Q. How do you interpret life through your art?
I use the color, texture and line to evoke and emotional response from the viewer. People have a strong reaction to bright color – it truly makes them feel happy. I use the line and texture to draw them in – they follow the lines and get lost in the textures. It makes them think about what they are looking at because even though they may know what it is, it’s a fresh and rather unconventional interpretation that sparks their imagination.
Q. Through the capture of nature and life, your paintings balance fantasy with reality? What influenced this?
We all love to dream, but no matter how fantastical the dream, it’s always rooted in reality. I started out as a realistic artist staying close to the traditional interpretations of landscape and portraiture, but over time this process evolved organically and I moved further away from realism into the kind of work I do now. I think it’s important to learn to draw things properly in the beginning and be true to nature before you find your own voice. I believe realism is important in the sense that people need to recognize what they are looking at in a painting, but I think that is all that is necessary. I have always loved to read and I think that has influenced my work a great deal. I love telling stories through my work and inspiring people to see something special in everything. Like I said before, people like to dream, they like to be happy and be surrounded by beauty and I think when a person looks at a painting they should be completely whisked away into an enchanted world filled with magic. Reality is everywhere and too much so nowadays, so it’s important that a painting should take you back to your imagination. For instance, I paint a lot of birch trees and people always know that they are looking at birch trees but then, they find something else there between the expressive lines and exaggerated colors – they find a personal memory or a place they once knew and they are happy. I feel the same thing when I paint. I love these beautiful places that the world is full of and I want to share them with the world.
Q. Your work displays an importance to lines and abstract shapes. How do you relate this to what you are capturing?

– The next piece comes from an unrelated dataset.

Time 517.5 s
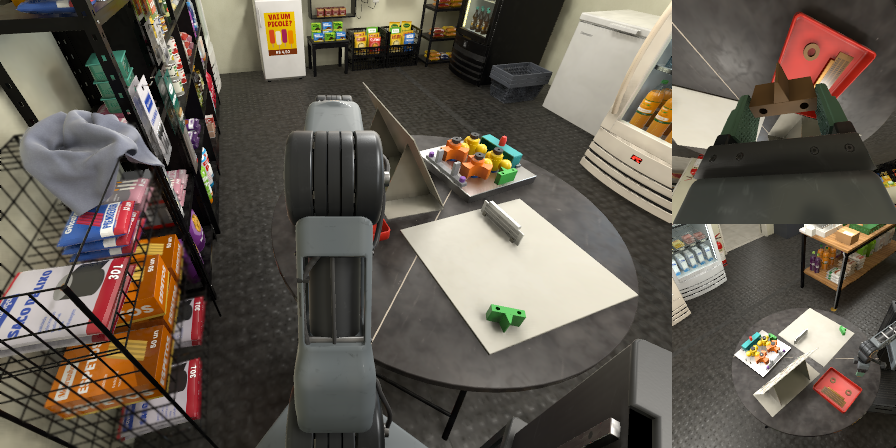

If you look close enough at nature, everything has texture and is abstracted in a way. Leaves become seas of color and tree bark transforms into geometrical patterns climbing towards the sky. When you are standing in a forest all your senses come into play, not just your eyes – you smell things, feel things and hear things. A two-dimensional painting needs to be exaggerated to recreate this kind of sensation, so my work tends towards a more tactile representation. I use a painting knife and thick impasto paint juxtaposed against smooth brushwork to evoke this kind of response. I want to capture the flavor of he visual feast so I exaggerate and play with visual representation quite a bit.
Q. What importance does your work hold in your life?
My work is paramount in my life. I truly love what I do and I am always working towards improving my abilities and understanding of my craft.